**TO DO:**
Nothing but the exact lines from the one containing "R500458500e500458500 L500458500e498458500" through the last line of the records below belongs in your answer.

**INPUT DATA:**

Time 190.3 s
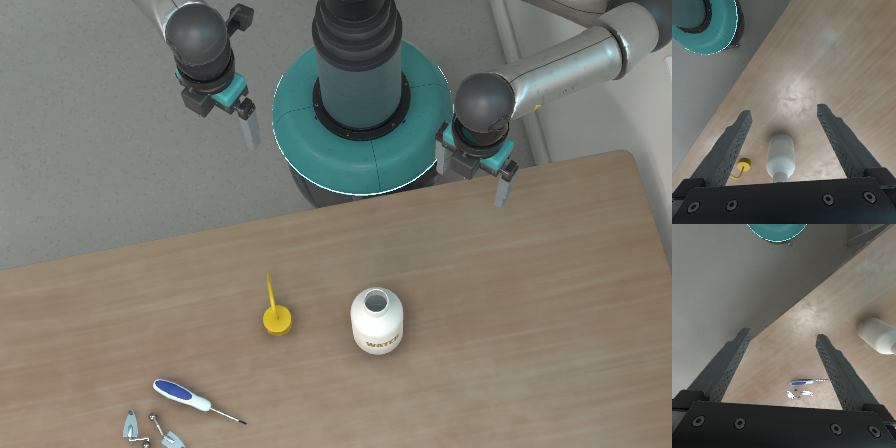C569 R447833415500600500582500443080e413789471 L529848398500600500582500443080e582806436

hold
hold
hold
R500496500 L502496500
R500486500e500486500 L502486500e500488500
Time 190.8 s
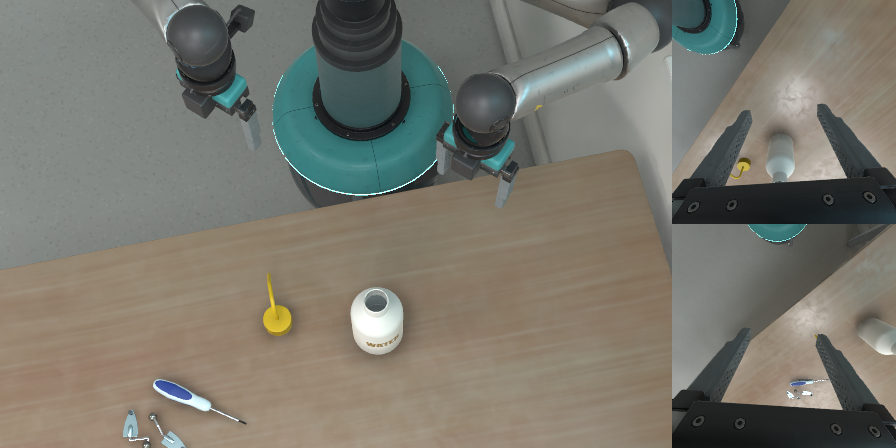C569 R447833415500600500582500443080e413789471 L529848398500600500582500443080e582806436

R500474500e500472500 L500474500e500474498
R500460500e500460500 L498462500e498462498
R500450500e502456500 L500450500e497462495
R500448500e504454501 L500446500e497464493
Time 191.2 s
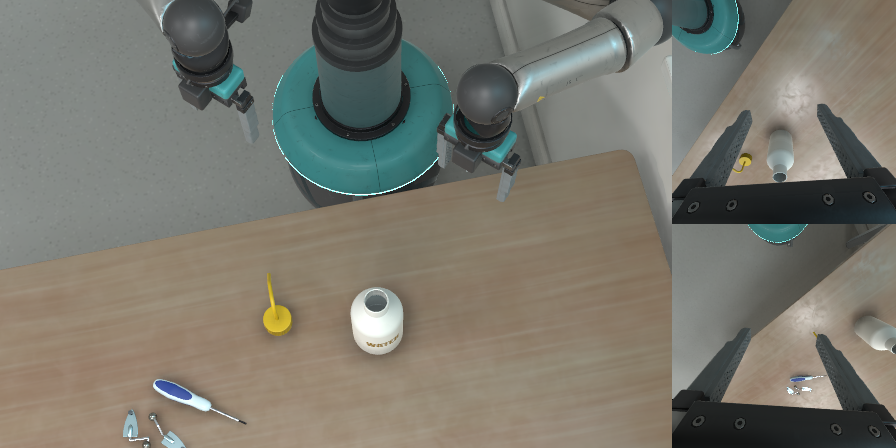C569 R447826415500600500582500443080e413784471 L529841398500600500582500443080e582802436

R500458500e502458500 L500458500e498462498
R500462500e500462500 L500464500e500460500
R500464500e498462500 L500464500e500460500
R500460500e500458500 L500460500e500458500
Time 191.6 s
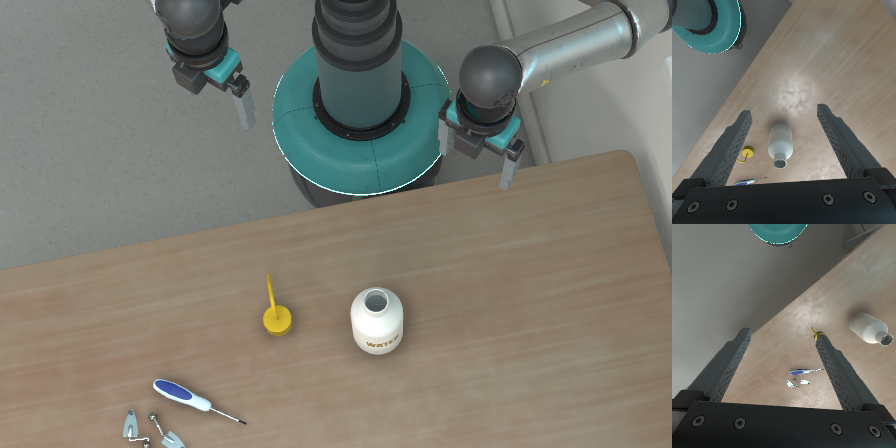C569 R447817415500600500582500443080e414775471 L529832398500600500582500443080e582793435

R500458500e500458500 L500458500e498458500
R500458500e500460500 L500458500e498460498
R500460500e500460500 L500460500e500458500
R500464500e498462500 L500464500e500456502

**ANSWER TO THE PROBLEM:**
R500458500e500458500 L500458500e498458500
R500458500e500460500 L500458500e498460498
R500460500e500460500 L500460500e500458500
R500464500e498462500 L500464500e500456502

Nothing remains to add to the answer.